There’s water content in the food we eat that counts toward our daily intake. The recommendation can also be different according to the health conditions we have, or certain medications we’re taking.

“Or if you have an acute infection, which can require drinking more water than the recommended amount,” Zwerling.

You can’t drink enough water

Electrolytes (like sodium) are vital minerals that act like charged particles to transmit electrical current across cells.
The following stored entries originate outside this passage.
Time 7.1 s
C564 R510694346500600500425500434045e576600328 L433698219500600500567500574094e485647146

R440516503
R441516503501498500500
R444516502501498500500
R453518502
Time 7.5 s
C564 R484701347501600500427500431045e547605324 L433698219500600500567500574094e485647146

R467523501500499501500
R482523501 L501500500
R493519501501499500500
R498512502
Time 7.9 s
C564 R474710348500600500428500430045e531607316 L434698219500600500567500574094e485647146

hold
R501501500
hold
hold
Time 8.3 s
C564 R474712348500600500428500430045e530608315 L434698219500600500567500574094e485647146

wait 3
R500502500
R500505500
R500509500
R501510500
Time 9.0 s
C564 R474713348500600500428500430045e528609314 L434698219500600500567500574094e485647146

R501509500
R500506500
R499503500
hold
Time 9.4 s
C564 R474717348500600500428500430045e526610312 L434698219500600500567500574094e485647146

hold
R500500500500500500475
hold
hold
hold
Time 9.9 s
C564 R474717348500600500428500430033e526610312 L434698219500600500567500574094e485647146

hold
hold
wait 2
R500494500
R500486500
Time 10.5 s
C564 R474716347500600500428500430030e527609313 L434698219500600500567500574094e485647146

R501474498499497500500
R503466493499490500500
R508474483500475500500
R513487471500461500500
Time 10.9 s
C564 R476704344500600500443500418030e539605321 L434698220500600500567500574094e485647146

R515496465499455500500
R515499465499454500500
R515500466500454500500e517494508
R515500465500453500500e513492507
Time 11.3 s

This electrical current is crucial for nerve stimulation, muscle contract, and fluid regularity.

A deficiency can cause a host of unpleasant symptoms such as fatigue, lack of energy, muscle soreness, blood tension irregularity, confusion, and extreme fatigue. To maintain good health, it is important to keep your body in balance.

“Sodium plays one of the most important roles in the body,” Beata Rydyger (a registered nutritionist with Zen Nutrients) said that she is a clinical nutritional adviser to Zen Nutrients and a clinical nutritionist. “However, other electrolytes like potassium, magnesium, and calcium also play vital roles and thus require daily maintenance.”

Proper daily hydration can be vital for optimal health. However, excessive drinking can cause health problems and even lead to death.

“The kidneys release approximately a quart of fluid per hour,” Rydyger explained. “Excess amounts of water intake can lead to a condition known as hyponatremia (low blood sodium).”

Drinking more than the kidneys are capable of eliminating causes sodium dilution, which is an essential electrolyte and can cause cells swelling and inflammation.

Symptoms of hyponatremia include headache, nausea, vomiting, and confusion—and in serious cases, seizures or death.

This risk can be increased by lifestyle factors such as exercise. [by causing excessive thirst]Rydyger cautioned.

Drinking Water May Decrease Biological Aging, But the Amount Matters

George Citroner is a health reporter at The Epoch Times.